Размышлять ему было о чем. Ходят слухи: вскоре госпиталь снимется и двинет в Румынию, ближе к наступающим войскам. Что раненых вот-вот начнут сортировать — кого в глубокий тыл, кого здесь, в Бельцах, оставят, кого с собой возьмут. С собой, понятно, заберут «легких», выздоравливающих, кому осталось не дольше месяца до выписки. Тут не зевай, не хлопай ушами. Одна помеха — голова, временами так разбаливается, что даже глубокий вздох и тот отдается в висках тупым сотрясением. Плечо и шея, там живо все затянется новой кожей. Вот и приходится постоянно прислушиваться к ранам, которые пульсируют болью, стреляющей в затылок, в лопатки. Пробовал поворачиваться всем корпусом, не меняя положения головы, чтобы не выпускать на волю игольчатую боль, зудно затаившуюся в плече и в шее, — все равно огнем обдает все уголки тела, стоит неосторожно шевельнуться. И носишь ее. эту боль, как воткнутый нож. Но при всем при том с ранами проще, заживают заметно. А вот сотрясенная память отходит туго, ее надо подхлестывать, насиловать, если требуется сказать мало-мальски дельное или вспомнить что-то из недавнего. Как только станешь принуждать, поезд-товарняк дробит мозги. Медленно поддается голова. Выравнивается понемногу, но отстает от ран. сильно отстает.

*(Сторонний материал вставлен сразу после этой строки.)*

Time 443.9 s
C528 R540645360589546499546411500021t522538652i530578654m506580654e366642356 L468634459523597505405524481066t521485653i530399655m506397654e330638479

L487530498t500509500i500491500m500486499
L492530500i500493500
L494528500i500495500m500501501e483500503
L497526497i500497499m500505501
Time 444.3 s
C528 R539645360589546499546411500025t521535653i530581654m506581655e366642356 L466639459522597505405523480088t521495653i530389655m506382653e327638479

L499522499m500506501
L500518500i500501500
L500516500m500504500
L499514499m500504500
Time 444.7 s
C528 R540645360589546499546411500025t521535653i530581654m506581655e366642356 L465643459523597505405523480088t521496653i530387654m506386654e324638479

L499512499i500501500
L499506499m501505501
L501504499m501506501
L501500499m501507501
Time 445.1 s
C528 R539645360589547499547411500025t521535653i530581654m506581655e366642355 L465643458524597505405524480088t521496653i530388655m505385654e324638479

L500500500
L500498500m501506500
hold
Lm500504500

Прежде он не то что завидовал раненым. Мечтал сам вкусить нечто от госпитального рая. Бывало, заглянет краешком глаза в окно поезда с красным крестом: лежанки на полках, подушки, простыни белые, бинты белые. Сестрички белые. Все белое. Ты полеживай, не тужи. Чего взбредет в голову, промолви: «Сестра», призывно так, с прожилками страдания в голосе, и она тут как тут, возле тебя. Здесь, в офицерской палате, все так, как он и представлял прежде. Несколько дней назад и он шелестел губами, еле заметным движением кисти подзывал сестру: «Морозит» — и приносила горячую грелку. «Пить!» — подавала. И градусник — сама, белыми стерильными ручками найдет твою парную, едко пахнущую потом подмышку и сунет приятно холодную стекляшку в щелку. Прощебечет: «Тебе чего, миленький?»; «Потерпи, родной». Лежачий ты — тебе еду на тумбочку подадут. Сам не можешь — с ложечки насытят.